Когда на сцену поднялась третья выступающая, худая, чрезвычайно серьезная женщина неопределенного возраста, за дело взялись перебивальщики. Их интонации были вполне доброжелательными, а вот вопросы — острыми.
— Говоришь, женщины понимают в бизнесе не хуже мужиков? Ну, это делает честь твоему мужику!
— Если он у нее есть!
Зал разразился хохотом, отчасти язвительным, отчасти сочувственным: одинокая женщина в глазах большинства выглядела как печальный объект насмешек, как существо, не выполнившее свое главное предназначение.

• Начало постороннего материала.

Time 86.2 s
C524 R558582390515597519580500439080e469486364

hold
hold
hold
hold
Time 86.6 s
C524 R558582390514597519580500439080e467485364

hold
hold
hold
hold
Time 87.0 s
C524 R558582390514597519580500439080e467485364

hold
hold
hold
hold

Выступающая вздрогнула — правда, едва-едва заметно; Шарлотта допускала, что ей это просто привиделось. Женщина наверняка привыкла к подобного рода колкостям и ожидала их.
— А у тебя есть? — слегка покраснев, отпарировала она. — А дети, а?

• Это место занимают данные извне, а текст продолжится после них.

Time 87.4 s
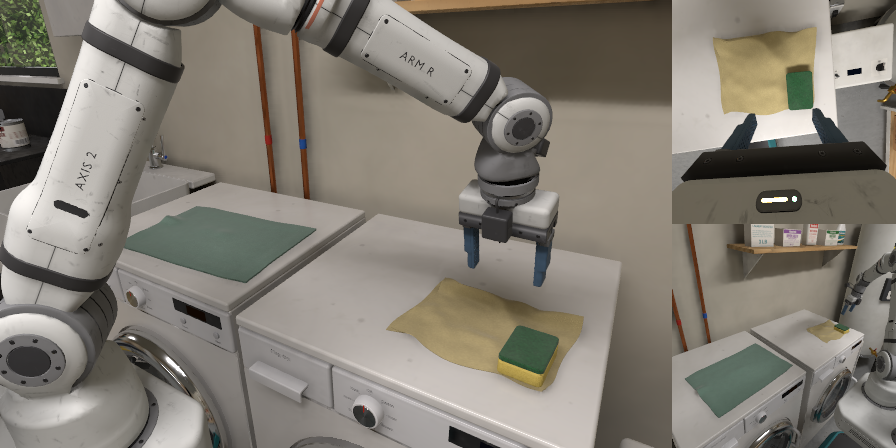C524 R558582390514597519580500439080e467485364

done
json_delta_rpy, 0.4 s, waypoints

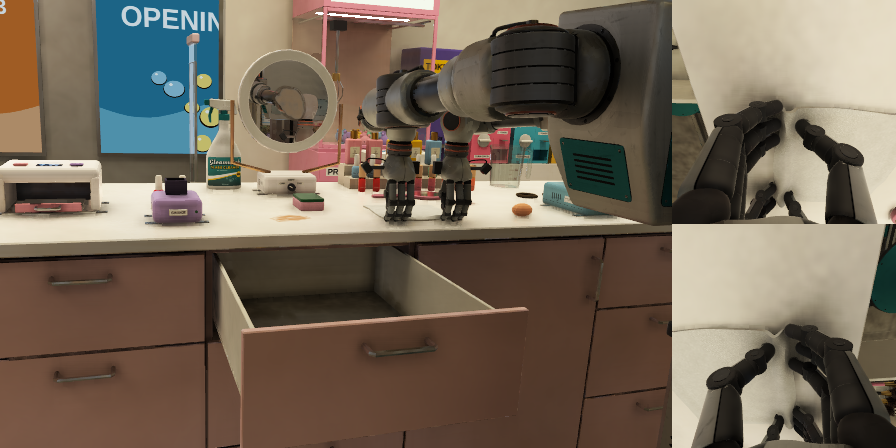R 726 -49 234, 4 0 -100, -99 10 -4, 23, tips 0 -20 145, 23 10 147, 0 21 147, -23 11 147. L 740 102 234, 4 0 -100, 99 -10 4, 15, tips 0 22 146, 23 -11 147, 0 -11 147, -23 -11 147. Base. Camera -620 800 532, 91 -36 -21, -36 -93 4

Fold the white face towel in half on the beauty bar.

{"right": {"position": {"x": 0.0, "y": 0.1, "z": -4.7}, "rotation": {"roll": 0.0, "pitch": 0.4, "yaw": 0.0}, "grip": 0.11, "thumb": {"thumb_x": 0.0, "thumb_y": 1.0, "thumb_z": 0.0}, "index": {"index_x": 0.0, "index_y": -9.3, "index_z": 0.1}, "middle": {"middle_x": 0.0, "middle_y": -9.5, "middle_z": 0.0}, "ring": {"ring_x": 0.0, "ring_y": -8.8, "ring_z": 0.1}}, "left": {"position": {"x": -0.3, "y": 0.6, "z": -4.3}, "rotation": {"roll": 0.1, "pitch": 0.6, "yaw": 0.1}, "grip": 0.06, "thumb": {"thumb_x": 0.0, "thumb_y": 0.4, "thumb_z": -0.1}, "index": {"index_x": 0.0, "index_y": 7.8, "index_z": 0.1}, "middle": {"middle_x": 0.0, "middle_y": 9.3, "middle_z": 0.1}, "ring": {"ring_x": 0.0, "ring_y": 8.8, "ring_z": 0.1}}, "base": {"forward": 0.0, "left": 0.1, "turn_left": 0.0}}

— Естественно, есть! Десять!
Снова раздался хохот.
— У тебя и камеристка есть, и кухарка, и другие слуги? — спросила женщина на сцене.
— Естественно, нет! А кто я, по-твоему? Приходит одна девчонка убираться…
— Значит, ты сама ведешь дом?
Наступила тишина, и Шарлотта перевела взгляд на женщину с примечательным лицом. Та уже поняла, куда клонит ораторша, и одобрительно улыбнулась.
— Естественно, сама!
— Счета, расходы, покупка одежды, топливо, поведение твоих десятерых детишек? Похоже, ты хорошо разбираешься в бизнесе — и в людях. Думаю, ты отлично разбираешься еще и в характерах. Ты знаешь, когда тебе врут, когда пытаются обсчитать тебя или всучить тебе дрянной товар, верно?
— Ну да… — медленно произнесла женщина. Она еще не была готова уступить, тем более у всех на глазах. — Только это не значит, что я могу управлять страной!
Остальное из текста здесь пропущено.